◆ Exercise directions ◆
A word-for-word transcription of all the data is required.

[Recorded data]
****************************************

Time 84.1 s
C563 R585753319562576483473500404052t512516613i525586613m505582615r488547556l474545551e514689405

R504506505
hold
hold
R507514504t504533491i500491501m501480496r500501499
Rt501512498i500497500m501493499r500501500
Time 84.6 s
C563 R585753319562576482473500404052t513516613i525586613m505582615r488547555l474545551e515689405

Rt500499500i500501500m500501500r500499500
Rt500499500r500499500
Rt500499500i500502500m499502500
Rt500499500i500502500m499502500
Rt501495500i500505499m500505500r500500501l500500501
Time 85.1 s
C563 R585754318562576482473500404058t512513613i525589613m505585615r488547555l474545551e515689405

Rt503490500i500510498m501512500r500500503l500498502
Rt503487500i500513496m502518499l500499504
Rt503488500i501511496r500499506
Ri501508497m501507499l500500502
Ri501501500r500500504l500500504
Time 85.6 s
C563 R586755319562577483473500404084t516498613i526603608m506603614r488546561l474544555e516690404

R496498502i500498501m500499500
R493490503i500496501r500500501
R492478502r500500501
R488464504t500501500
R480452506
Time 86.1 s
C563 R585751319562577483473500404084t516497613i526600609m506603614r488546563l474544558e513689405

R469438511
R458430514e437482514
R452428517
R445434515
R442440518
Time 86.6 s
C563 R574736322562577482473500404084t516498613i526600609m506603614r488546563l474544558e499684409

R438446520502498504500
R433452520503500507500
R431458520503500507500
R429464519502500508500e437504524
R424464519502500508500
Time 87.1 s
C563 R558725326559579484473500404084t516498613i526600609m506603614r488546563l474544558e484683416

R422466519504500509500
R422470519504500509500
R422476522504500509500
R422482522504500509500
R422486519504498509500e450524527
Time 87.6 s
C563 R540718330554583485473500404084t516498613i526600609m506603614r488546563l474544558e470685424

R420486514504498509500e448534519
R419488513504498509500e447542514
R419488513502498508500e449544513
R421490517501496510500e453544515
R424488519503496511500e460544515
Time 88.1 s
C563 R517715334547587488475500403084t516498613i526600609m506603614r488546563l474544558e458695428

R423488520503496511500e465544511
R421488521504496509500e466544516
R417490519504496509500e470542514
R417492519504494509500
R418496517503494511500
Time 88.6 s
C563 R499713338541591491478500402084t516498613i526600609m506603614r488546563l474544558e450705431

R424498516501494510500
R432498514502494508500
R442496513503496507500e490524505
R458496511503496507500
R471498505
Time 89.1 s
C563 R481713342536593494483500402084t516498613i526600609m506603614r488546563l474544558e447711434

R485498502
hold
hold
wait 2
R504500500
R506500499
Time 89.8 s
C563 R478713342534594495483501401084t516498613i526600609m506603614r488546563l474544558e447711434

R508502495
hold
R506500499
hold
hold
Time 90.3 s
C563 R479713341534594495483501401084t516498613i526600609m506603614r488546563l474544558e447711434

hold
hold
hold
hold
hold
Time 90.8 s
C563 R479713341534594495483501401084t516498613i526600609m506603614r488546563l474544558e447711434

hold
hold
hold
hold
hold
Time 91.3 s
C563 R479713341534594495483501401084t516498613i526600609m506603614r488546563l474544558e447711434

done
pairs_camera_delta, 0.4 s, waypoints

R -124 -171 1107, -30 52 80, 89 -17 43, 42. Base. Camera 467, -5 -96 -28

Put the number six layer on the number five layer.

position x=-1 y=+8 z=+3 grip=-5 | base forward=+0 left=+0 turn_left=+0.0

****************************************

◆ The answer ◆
Time 84.1 s
C563 R585753319562576483473500404052t512516613i525586613m505582615r488547556l474545551e514689405

R504506505
hold
hold
R507514504t504533491i500491501m501480496r500501499
Rt501512498i500497500m501493499r500501500
Time 84.6 s
C563 R585753319562576482473500404052t513516613i525586613m505582615r488547555l474545551e515689405

Rt500499500i500501500m500501500r500499500
Rt500499500r500499500
Rt500499500i500502500m499502500
Rt500499500i500502500m499502500
Rt501495500i500505499m500505500r500500501l500500501
Time 85.1 s
C563 R585754318562576482473500404058t512513613i525589613m505585615r488547555l474545551e515689405

Rt503490500i500510498m501512500r500500503l500498502
Rt503487500i500513496m502518499l500499504
Rt503488500i501511496r500499506
Ri501508497m501507499l500500502
Ri501501500r500500504l500500504
Time 85.6 s
C563 R586755319562577483473500404084t516498613i526603608m506603614r488546561l474544555e516690404

R496498502i500498501m500499500
R493490503i500496501r500500501
R492478502r500500501
R488464504t500501500
R480452506
Time 86.1 s
C563 R585751319562577483473500404084t516497613i526600609m506603614r488546563l474544558e513689405

R469438511
R458430514e437482514
R452428517
R445434515
R442440518
Time 86.6 s
C563 R574736322562577482473500404084t516498613i526600609m506603614r488546563l474544558e499684409

R438446520502498504500
R433452520503500507500
R431458520503500507500
R429464519502500508500e437504524
R424464519502500508500
Time 87.1 s
C563 R558725326559579484473500404084t516498613i526600609m506603614r488546563l474544558e484683416

R422466519504500509500
R422470519504500509500
R422476522504500509500
R422482522504500509500
R422486519504498509500e450524527
Time 87.6 s
C563 R540718330554583485473500404084t516498613i526600609m506603614r488546563l474544558e470685424

R420486514504498509500e448534519
R419488513504498509500e447542514
R419488513502498508500e449544513
R421490517501496510500e453544515
R424488519503496511500e460544515
Time 88.1 s
C563 R517715334547587488475500403084t516498613i526600609m506603614r488546563l474544558e458695428

R423488520503496511500e465544511
R421488521504496509500e466544516
R417490519504496509500e470542514
R417492519504494509500
R418496517503494511500
Time 88.6 s
C563 R499713338541591491478500402084t516498613i526600609m506603614r488546563l474544558e450705431

R424498516501494510500
R432498514502494508500
R442496513503496507500e490524505
R458496511503496507500
R471498505
Time 89.1 s
C563 R481713342536593494483500402084t516498613i526600609m506603614r488546563l474544558e447711434

R485498502
hold
hold
wait 2
R504500500
R506500499
Time 89.8 s
C563 R478713342534594495483501401084t516498613i526600609m506603614r488546563l474544558e447711434

R508502495
hold
R506500499
hold
hold
Time 90.3 s
C563 R479713341534594495483501401084t516498613i526600609m506603614r488546563l474544558e447711434

hold
hold
hold
hold
hold
Time 90.8 s
C563 R479713341534594495483501401084t516498613i526600609m506603614r488546563l474544558e447711434

hold
hold
hold
hold
hold
Time 91.3 s
C563 R479713341534594495483501401084t516498613i526600609m506603614r488546563l474544558e447711434

done
pairs_camera_delta, 0.4 s, waypoints

R -124 -171 1107, -30 52 80, 89 -17 43, 42. Base. Camera 467, -5 -96 -28

Put the number six layer on the number five layer.

position x=-1 y=+8 z=+3 grip=-5 | base forward=+0 left=+0 turn_left=+0.0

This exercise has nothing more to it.